Through the devastation of the COVID-19 pandemic, the year 2020 saw a surprising rush of exciting news about peace in the Middle East. Both US President Donald Trump and Israeli Prime Minister Benjamin Netanyahu have been nominated for a Nobel Peace Prize for creating the Abraham Accords: a rare agreement between the State of Israel and Arab states, including the United Arab Emirates (UAE), Bahrain, and Sudan as a late-joining partner, with hopes for others to join in the future. These accords include diplomatic normalization between Israel and participating Arab states, as well as formalized economic and trade relations. Trump describes the Accords as the “dawn of a new Middle East,” carrying a hopeful tone for the transformation of decades of violence into a peaceful future. Seen as a bipartisan US victory, the Abraham Accords are also fully endorsed and supported by Joe Biden as he heads into his presidency. To construct an agreement between Israel and Arab states is certainly a rare diplomatic success, but it is important to consider the actual implications of its expectations for revolutionary change.
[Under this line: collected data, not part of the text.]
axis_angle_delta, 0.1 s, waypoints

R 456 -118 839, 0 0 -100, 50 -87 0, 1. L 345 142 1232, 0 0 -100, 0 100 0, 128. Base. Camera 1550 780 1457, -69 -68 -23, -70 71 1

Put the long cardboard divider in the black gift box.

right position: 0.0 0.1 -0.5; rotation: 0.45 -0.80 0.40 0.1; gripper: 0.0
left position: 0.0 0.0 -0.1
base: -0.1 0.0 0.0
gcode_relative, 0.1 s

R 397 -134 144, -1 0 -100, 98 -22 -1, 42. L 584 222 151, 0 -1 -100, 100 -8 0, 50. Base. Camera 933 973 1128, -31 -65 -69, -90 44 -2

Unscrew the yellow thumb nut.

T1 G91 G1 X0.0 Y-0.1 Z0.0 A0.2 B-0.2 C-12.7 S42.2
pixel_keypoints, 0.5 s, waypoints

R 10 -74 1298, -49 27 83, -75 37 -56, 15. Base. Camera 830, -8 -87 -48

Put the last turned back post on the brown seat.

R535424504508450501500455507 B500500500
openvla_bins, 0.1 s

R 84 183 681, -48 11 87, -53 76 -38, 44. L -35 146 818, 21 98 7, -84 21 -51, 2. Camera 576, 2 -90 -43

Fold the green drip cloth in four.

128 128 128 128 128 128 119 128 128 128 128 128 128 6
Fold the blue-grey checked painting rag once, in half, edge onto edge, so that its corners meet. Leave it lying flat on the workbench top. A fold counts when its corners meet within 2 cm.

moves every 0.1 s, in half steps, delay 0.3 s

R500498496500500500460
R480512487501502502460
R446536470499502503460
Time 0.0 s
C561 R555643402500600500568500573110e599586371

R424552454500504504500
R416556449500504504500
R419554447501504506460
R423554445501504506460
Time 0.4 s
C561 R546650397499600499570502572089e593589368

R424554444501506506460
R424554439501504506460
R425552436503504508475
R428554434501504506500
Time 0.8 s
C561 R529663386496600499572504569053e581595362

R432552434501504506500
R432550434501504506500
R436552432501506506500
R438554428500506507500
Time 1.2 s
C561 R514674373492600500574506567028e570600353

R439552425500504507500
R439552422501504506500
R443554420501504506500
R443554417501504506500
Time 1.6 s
While the White House calls the agreement a “Historic Peace Agreement,” it is not a peace treaty in its proper sense: it does not end a war, and, with the exception of Sudan, these states have never been at war with each other. In fact, Israel and the UAE have had quiet security ties for more than a decade, and Israel has had a diplomatic office in Abu Dhabi since 2015. Additionally, Sudan joined the accords in late October only under the condition that Trump would remove Sudan from the United States’ state-sponsored terrorist list. Israel and its surrounding Arab states also align against their mutual threat from Iran, compelling unlikely allies to build a coalition against a hostile Iranian state. In effect, the Accords formalize existing relationships and consolidate support against an Iranian threat, possibly creating a superficial peace that distracts from the underlying causes of conflict with Israel.
For Israel, the foundations of animosity and conflict lay not in distant Arab states, but at home. Anti-Israel animosity in the Middle East stems at its core from the State of Israel’s establishment on land formerly inhabited by Palestinians, and subsequent dual claims to the land. The United States’ diplomatic conflation of animosity from third party states with those who are active parties in the conflict may be utter avoidance of the true issue at stake.
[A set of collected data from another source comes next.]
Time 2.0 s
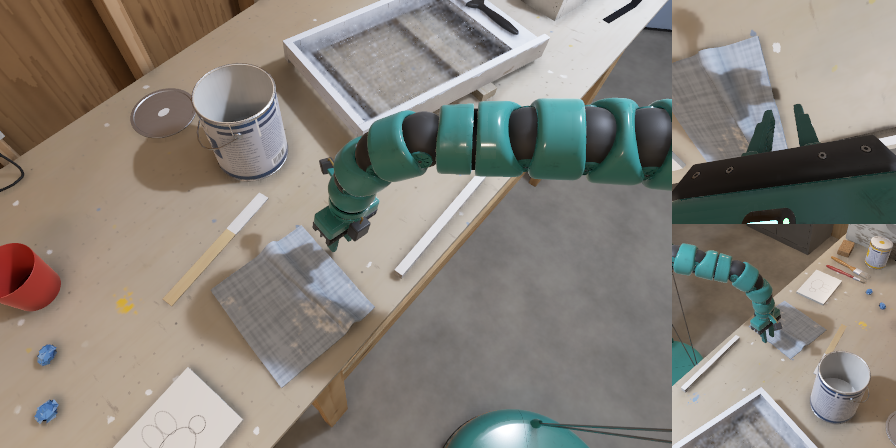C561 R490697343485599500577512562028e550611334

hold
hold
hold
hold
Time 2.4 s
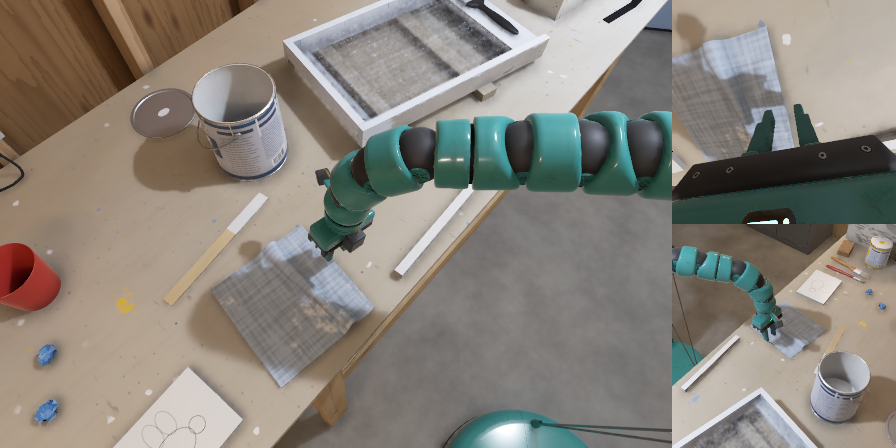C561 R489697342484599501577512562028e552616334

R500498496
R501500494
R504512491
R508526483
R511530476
Since 1967, Israel has presided over the Palestinian territories in military occupation—the longest-lasting military occupation in the world—following their victory in the Six-Day War. This occupation entails a separate-and-unequal justice system, in which Israelis are prosecuted with fair representation by civil courts, while Palestinians are subject to the whim of military courts, a ban on Palestinian assemblies of 10 or more people for a political purpose, Israeli military checkpoints on Palestinian land, and the inability of Palestinians to control their water supply or airspace. Israel claims that occupied territories are “disputed,” but according to its own Supreme Court, the State of Israel holds the Palestinian West Bank in “belligerent occupation.”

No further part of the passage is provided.